“The public needs art – and it is the responsibility of a ‘self-proclaimed artist’ to realize that the public needs art, and not to make bourgeois art for a few and ignore the masses.”
If you didn’t already know his name, no doubt you know his art. Keith Haring’s iconic work has endured through the decades. Twenty-eight years after Haring’s death, his work and its lessons are as relevant as ever.
Earlier this year, 99 Cents Fine Art in New York exhibited a recovered section of Haring’s 300-foot-long 1984 mural – Untitled (FDR NY). The portion features iconic elements of his work – breakdancing people, a figure with TV set as a head, and a barking dog. Instead of being displayed in a gallery, it’s on view to the public in a Chinatown storefront, honoring his desire to make art accessible to the masses.
From March to June of this year, The Albertina Museum in Vienna dedicates a comprehensive exhibition, “Keith Haring – The Alphabet,” celebrating the enduring influence of Haring’s art on generations of artists.
From the Suburbs to the Subway
Born in 1958, Keith Haring was born in Reading, Pittsburgh. Between 1976 and 1978, he studied commercial art at Pittsburgh’s Ivy School of Professional Art and quit once he lost interest. When Haring was 20 years old, he moved to New York City on a scholarship at the School of Visual Arts (SVA) to study painting. However, he was expelled after he and Jean-Michel Basquiat used the schools interior for a graffiti art project.
The incident in school indeed wouldn’t be the last time Haring would find himself breaking the law for the sake of his art. In fact, he was arrested and frequently ticketed for vandalizing the subway.

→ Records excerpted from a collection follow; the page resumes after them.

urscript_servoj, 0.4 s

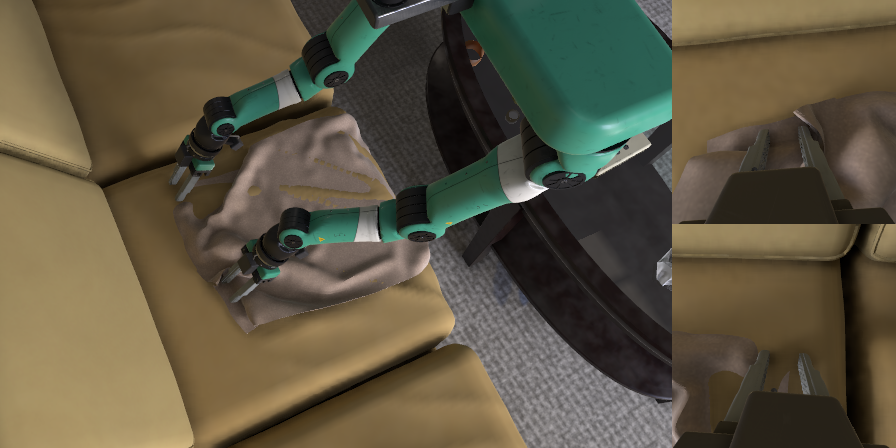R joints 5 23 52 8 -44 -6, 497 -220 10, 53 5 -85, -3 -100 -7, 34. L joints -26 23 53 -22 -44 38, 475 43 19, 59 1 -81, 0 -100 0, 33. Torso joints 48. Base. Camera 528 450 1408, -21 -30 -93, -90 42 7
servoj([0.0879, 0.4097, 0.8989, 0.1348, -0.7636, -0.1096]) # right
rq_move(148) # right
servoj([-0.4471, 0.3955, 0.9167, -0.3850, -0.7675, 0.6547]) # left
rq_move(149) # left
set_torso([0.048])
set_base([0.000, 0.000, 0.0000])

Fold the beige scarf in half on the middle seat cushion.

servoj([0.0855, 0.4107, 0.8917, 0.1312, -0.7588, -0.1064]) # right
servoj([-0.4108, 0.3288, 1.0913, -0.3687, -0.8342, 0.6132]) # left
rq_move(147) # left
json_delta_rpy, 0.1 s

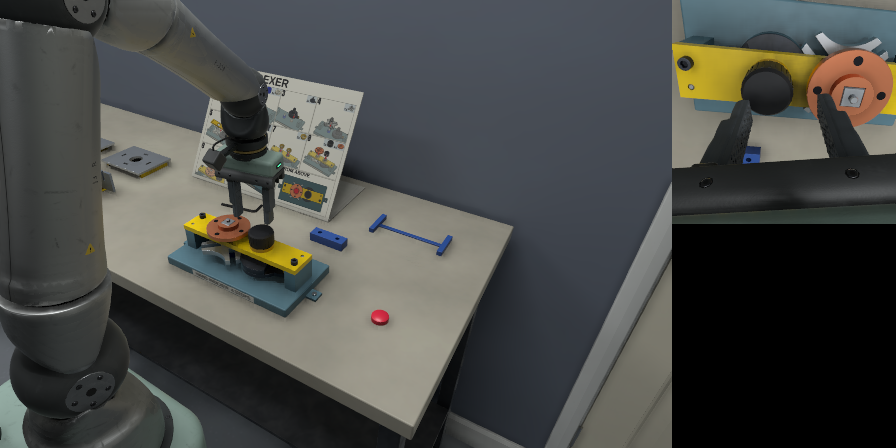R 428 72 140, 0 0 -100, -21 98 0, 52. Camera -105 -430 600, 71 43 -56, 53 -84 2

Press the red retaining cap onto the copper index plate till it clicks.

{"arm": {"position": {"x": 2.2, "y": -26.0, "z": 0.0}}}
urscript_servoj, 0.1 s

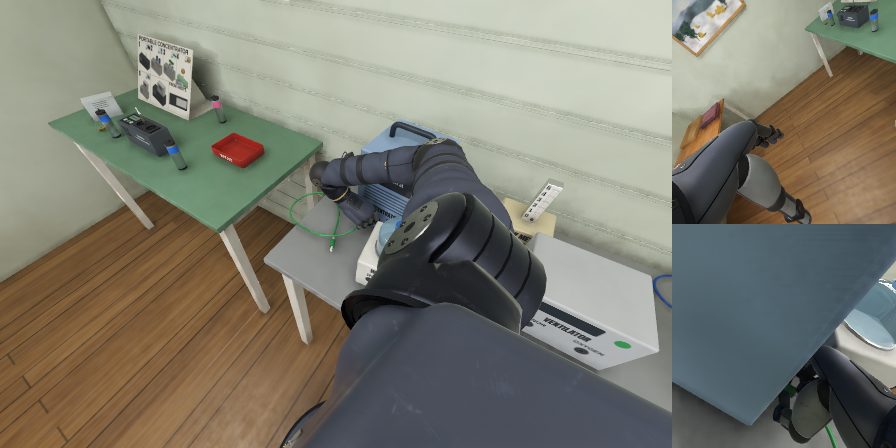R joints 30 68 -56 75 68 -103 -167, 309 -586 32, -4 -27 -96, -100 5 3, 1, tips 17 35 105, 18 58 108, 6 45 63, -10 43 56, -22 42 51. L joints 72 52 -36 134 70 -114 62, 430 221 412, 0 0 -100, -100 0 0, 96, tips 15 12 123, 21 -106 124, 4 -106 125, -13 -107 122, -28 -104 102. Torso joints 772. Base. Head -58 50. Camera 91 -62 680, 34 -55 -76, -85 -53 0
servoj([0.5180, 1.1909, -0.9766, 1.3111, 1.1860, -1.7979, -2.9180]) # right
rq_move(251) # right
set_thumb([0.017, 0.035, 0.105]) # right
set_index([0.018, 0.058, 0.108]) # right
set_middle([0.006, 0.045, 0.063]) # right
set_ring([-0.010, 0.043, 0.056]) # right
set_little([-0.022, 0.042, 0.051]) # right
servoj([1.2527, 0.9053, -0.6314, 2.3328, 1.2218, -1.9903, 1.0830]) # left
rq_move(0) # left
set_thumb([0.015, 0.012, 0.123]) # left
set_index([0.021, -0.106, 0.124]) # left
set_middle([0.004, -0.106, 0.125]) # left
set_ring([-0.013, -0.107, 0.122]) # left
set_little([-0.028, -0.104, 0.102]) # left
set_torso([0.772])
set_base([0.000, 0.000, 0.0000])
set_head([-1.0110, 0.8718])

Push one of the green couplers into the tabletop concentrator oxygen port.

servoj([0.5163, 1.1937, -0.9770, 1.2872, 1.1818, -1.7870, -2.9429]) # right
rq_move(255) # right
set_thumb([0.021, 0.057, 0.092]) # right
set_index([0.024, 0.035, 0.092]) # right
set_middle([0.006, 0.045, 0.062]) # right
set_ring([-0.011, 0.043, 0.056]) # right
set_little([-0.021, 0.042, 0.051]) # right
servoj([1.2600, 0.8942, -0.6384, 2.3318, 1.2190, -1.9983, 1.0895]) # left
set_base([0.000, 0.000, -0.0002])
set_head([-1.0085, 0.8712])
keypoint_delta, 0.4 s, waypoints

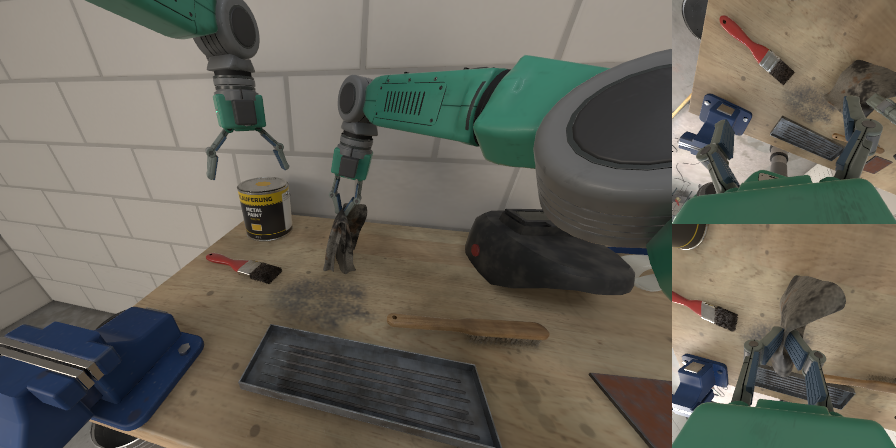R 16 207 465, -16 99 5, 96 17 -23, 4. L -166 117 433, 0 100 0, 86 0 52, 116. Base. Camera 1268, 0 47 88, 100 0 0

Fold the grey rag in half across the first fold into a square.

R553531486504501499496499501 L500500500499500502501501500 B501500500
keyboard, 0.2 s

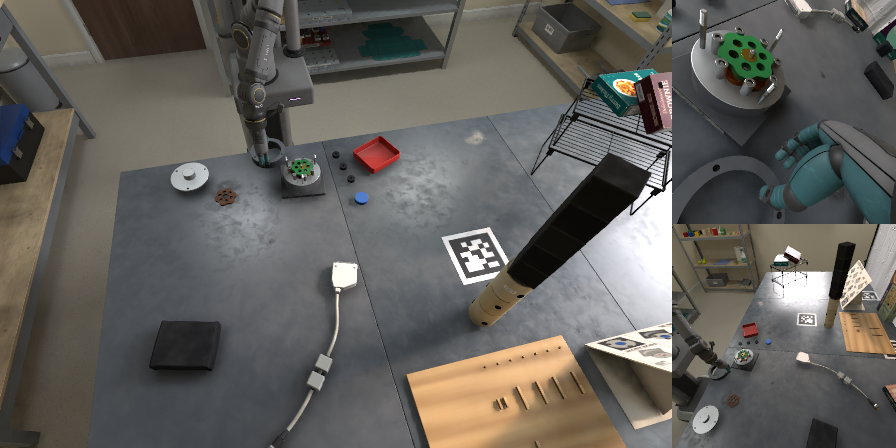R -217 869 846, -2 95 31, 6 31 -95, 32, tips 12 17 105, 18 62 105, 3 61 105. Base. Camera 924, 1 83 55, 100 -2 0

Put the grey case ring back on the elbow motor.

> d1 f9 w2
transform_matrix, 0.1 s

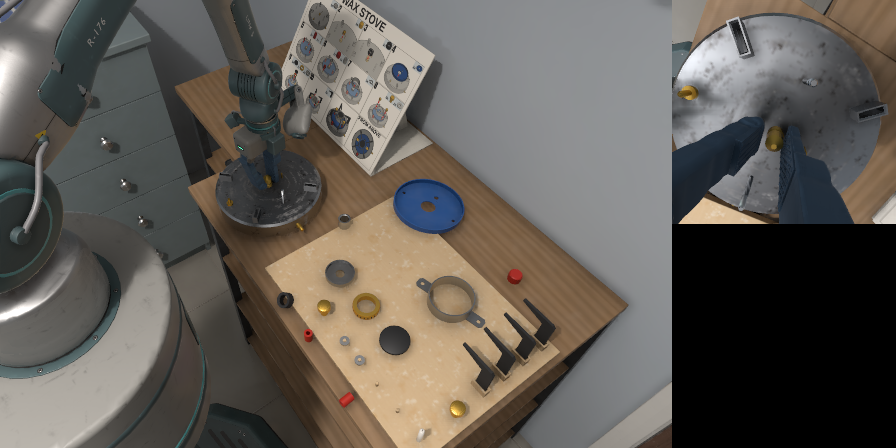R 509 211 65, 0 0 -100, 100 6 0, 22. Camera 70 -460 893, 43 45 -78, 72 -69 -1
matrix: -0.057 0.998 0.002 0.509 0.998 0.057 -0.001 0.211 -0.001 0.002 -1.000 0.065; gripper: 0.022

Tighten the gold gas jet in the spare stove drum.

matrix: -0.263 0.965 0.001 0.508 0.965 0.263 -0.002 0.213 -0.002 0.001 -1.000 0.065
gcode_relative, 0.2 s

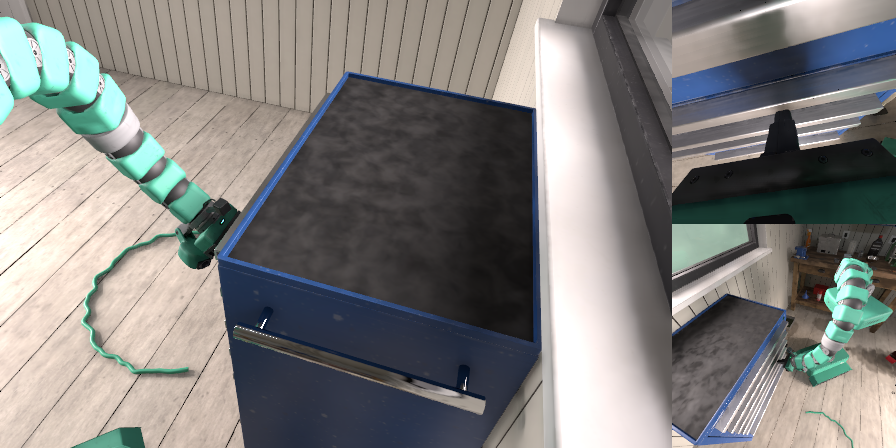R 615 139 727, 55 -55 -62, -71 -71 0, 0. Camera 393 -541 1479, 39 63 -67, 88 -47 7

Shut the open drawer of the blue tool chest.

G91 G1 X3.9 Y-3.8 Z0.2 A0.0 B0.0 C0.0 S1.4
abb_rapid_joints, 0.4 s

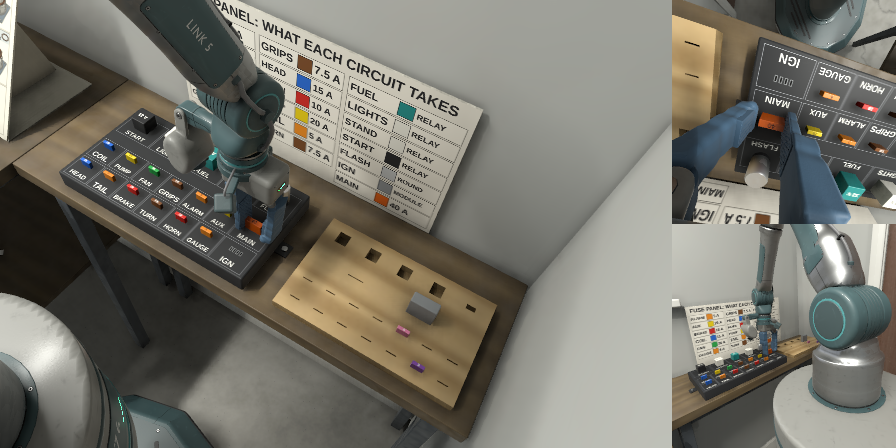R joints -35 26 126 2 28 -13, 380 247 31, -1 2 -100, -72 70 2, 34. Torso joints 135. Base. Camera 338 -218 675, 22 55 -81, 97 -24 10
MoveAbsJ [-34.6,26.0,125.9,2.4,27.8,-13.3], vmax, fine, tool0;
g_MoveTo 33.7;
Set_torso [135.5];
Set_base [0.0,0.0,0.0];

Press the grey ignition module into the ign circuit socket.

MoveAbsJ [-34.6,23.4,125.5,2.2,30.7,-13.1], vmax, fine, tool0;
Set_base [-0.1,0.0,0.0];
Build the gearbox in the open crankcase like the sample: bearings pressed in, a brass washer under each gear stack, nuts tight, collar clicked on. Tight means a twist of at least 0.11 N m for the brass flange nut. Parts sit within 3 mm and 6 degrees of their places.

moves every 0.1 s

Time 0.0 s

Haring quipped how often he would walk into the police station handcuffed and to the dismay of the arresting officer, be approached by other cops who were fans of his work and wanted to shake his hand.
But while Haring’s work would “debut” in the New York subway system, his style would become so distinguishable that it caught the attention of the art world. From his white chalk drawings on unused advertisement backboards in the subway to his “Radiant Baby” symbol to his distinct interconnecting images, Haring’s work would go from the streets to galleries and museums across the globe — from the San Paulo Bienal to the Venice Biennale to Musée d’Art Contemporain de Bordeaux in France. And in 1986, he even painted a 300-foot mural on the Berlin Wall.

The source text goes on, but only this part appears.